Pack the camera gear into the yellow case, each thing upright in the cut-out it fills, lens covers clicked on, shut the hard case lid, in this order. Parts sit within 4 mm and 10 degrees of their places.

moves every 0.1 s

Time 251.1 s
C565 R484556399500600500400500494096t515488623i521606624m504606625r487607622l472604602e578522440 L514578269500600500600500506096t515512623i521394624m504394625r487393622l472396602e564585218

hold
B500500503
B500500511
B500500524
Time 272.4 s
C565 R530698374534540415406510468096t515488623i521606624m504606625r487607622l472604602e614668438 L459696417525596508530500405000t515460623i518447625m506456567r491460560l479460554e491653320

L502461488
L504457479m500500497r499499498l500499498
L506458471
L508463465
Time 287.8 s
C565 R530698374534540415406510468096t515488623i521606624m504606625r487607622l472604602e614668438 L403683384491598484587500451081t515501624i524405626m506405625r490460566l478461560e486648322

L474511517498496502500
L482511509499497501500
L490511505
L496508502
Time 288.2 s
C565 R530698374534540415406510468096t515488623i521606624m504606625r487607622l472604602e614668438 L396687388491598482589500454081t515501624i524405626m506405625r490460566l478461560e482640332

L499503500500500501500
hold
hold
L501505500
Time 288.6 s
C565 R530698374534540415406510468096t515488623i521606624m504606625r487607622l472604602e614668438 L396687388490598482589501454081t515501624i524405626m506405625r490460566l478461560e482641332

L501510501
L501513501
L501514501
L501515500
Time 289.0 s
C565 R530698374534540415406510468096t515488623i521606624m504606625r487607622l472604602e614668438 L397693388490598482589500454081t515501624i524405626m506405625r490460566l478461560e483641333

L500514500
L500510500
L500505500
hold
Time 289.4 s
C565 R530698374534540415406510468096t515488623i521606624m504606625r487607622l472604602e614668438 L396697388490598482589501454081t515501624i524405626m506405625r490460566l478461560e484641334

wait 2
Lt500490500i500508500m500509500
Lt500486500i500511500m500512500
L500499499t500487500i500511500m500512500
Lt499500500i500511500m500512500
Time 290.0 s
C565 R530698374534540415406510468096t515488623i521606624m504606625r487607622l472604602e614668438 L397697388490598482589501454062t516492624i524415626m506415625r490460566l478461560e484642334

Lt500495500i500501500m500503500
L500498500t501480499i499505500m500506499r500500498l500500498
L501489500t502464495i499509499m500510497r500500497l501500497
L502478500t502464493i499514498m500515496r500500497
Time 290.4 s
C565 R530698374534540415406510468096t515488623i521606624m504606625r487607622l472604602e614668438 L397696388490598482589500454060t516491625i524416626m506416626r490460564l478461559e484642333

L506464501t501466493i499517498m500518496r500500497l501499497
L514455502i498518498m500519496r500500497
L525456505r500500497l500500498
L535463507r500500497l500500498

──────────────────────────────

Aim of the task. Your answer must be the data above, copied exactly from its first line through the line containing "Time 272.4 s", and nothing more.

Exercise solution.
Pack the camera gear into the yellow case, each thing upright in the cut-out it fills, lens covers clicked on, shut the hard case lid, in this order. Parts sit within 4 mm and 10 degrees of their places.

moves every 0.1 s

Time 251.1 s
C565 R484556399500600500400500494096t515488623i521606624m504606625r487607622l472604602e578522440 L514578269500600500600500506096t515512623i521394624m504394625r487393622l472396602e564585218

hold
B500500503
B500500511
B500500524
Time 272.4 s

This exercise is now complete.